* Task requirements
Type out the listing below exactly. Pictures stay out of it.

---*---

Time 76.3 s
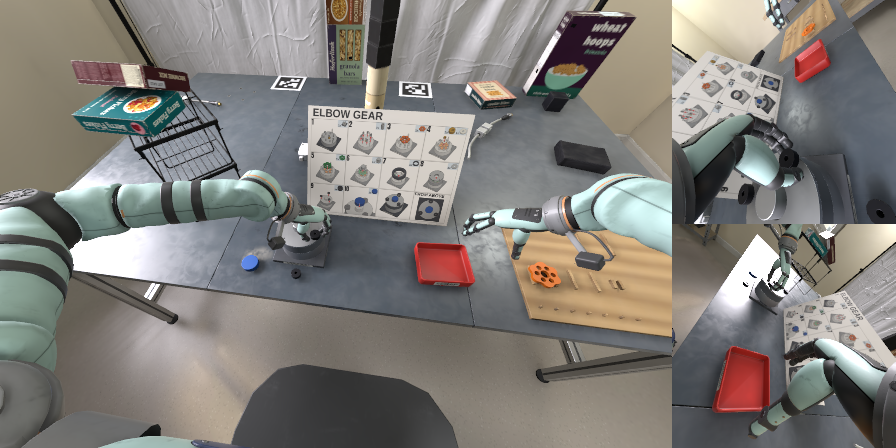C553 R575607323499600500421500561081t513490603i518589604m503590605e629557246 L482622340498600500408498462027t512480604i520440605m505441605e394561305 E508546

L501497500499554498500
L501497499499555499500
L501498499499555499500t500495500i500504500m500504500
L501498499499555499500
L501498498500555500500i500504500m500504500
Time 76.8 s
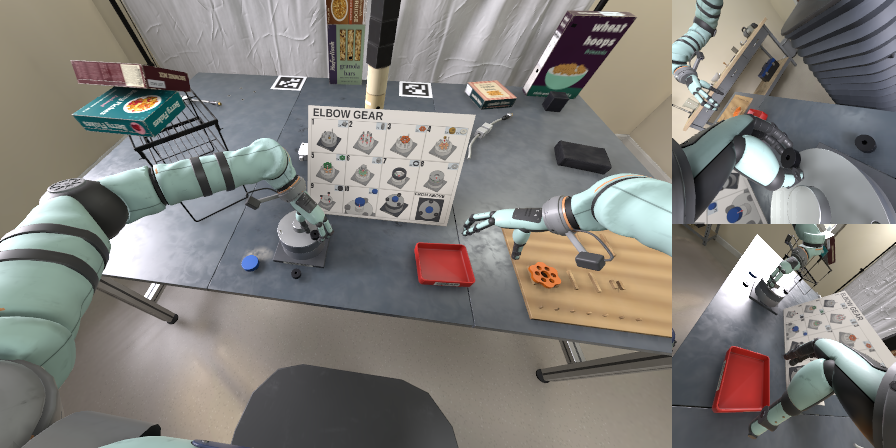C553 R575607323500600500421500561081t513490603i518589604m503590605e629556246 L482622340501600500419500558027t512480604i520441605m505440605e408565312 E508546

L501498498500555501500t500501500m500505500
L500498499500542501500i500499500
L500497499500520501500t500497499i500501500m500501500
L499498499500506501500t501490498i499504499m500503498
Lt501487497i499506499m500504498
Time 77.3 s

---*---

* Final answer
Time 76.3 s
C553 R575607323499600500421500561081t513490603i518589604m503590605e629557246 L482622340498600500408498462027t512480604i520440605m505441605e394561305 E508546

L501497500499554498500
L501497499499555499500
L501498499499555499500t500495500i500504500m500504500
L501498499499555499500
L501498498500555500500i500504500m500504500
Time 76.8 s
C553 R575607323500600500421500561081t513490603i518589604m503590605e629556246 L482622340501600500419500558027t512480604i520441605m505440605e408565312 E508546

L501498498500555501500t500501500m500505500
L500498499500542501500i500499500
L500497499500520501500t500497499i500501500m500501500
L499498499500506501500t501490498i499504499m500503498
Lt501487497i499506499m500504498
Time 77.3 s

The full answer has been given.